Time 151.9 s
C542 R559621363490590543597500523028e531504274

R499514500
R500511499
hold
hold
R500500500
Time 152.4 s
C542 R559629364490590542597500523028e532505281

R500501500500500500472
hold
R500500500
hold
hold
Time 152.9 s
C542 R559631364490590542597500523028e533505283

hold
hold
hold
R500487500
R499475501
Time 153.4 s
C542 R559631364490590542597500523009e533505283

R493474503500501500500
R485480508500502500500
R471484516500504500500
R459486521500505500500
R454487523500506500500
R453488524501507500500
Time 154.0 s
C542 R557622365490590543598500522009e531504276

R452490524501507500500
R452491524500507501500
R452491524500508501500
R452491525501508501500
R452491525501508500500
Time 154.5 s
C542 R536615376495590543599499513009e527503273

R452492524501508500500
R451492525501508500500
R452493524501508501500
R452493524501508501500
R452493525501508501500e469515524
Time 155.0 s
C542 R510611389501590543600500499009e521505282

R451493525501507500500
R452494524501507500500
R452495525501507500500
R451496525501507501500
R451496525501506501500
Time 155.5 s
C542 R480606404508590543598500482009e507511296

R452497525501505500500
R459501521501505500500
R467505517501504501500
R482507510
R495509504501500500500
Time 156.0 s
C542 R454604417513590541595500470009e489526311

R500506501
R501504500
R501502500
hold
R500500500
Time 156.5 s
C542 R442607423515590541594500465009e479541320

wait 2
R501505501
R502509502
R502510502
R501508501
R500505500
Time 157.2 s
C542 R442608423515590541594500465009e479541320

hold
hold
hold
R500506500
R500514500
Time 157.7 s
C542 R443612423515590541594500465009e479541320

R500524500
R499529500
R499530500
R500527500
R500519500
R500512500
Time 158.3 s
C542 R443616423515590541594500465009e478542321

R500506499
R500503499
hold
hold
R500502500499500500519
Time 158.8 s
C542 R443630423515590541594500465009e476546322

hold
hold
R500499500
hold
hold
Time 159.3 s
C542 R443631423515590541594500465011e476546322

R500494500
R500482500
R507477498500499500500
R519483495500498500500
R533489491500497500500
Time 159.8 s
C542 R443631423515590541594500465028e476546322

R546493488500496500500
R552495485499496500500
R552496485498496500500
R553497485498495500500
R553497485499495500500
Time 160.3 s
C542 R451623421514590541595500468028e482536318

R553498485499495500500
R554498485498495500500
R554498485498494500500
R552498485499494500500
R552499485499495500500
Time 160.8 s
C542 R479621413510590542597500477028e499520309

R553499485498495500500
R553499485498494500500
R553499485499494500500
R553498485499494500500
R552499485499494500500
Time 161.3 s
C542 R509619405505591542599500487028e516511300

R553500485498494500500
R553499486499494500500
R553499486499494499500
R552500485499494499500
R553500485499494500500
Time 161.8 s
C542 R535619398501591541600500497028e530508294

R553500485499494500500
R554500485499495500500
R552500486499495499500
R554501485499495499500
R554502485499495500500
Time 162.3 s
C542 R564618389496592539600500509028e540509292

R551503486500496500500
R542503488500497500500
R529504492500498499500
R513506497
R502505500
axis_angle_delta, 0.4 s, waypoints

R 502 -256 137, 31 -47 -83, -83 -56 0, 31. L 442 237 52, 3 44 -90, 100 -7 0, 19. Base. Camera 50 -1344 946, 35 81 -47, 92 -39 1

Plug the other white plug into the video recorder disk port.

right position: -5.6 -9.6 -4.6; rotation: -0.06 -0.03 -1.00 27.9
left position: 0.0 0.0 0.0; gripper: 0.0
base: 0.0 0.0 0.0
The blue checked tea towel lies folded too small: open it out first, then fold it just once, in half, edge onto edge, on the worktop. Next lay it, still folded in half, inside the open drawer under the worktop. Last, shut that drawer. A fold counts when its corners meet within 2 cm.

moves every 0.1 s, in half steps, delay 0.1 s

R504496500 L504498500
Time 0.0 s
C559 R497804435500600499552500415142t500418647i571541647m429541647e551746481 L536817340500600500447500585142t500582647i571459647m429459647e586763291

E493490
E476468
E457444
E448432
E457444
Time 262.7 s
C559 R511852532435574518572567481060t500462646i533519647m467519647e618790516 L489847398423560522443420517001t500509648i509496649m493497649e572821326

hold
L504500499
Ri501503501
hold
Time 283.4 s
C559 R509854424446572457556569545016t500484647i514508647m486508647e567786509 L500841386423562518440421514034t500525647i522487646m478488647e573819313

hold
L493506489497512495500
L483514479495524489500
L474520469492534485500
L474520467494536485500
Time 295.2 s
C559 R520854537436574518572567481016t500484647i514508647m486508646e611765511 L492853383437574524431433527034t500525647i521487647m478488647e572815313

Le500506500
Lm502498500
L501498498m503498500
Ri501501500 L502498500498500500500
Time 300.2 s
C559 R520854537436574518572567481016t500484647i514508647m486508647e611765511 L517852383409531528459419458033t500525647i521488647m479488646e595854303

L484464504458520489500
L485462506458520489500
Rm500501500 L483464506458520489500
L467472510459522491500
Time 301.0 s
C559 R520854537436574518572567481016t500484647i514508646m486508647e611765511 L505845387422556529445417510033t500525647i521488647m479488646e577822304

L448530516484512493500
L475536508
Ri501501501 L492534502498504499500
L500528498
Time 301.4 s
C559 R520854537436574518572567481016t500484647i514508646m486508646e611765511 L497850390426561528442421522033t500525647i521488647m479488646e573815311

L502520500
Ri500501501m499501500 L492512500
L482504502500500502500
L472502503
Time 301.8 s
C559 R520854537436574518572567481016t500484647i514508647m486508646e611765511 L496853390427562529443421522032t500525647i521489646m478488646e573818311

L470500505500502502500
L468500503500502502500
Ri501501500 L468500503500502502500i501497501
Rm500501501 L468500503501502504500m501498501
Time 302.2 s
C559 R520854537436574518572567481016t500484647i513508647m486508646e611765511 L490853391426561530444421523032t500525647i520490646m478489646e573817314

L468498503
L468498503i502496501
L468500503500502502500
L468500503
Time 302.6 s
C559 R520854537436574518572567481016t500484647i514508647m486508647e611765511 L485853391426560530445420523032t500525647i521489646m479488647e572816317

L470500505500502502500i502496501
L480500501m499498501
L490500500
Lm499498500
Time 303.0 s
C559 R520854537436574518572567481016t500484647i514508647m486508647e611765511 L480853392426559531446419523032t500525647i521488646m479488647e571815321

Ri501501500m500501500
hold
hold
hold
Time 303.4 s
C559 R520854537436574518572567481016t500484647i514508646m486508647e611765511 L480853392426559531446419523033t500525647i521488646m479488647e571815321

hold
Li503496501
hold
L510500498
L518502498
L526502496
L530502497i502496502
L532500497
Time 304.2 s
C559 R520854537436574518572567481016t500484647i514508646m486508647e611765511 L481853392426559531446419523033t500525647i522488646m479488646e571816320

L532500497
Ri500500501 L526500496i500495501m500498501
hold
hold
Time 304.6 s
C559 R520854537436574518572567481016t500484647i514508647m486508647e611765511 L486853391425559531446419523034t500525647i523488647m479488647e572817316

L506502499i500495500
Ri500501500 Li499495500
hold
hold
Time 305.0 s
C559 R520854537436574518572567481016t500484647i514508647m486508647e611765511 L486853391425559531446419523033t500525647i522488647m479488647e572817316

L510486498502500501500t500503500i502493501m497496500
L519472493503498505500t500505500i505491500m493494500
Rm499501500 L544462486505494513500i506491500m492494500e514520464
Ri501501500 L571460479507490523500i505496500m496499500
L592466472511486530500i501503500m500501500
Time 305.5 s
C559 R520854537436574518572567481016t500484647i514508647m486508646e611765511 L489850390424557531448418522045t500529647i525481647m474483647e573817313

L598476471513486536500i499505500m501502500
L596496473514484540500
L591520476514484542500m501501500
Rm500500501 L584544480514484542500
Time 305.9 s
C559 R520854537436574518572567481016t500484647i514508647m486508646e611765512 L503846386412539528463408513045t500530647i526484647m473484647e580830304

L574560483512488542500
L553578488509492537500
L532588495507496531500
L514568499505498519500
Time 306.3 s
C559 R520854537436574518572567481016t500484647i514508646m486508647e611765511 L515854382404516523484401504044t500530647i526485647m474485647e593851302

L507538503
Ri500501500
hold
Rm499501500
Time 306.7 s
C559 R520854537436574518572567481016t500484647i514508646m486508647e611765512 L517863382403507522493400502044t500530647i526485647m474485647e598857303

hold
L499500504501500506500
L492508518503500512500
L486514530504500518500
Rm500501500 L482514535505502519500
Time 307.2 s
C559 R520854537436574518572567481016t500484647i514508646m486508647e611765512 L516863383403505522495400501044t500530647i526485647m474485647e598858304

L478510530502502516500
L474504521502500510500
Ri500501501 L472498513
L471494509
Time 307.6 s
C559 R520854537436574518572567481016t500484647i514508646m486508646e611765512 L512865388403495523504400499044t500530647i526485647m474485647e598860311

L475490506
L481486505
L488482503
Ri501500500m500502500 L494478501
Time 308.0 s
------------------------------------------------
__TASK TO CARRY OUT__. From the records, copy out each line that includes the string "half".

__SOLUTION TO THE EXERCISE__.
The blue checked tea towel lies folded too small: open it out first, then fold it just once, in half, edge onto edge, on the worktop. Next lay it, still folded in half, inside the open drawer under the worktop. Last, shut that drawer. A fold counts when its corners meet within 2 cm.
moves every 0.1 s, in half steps, delay 0.1 s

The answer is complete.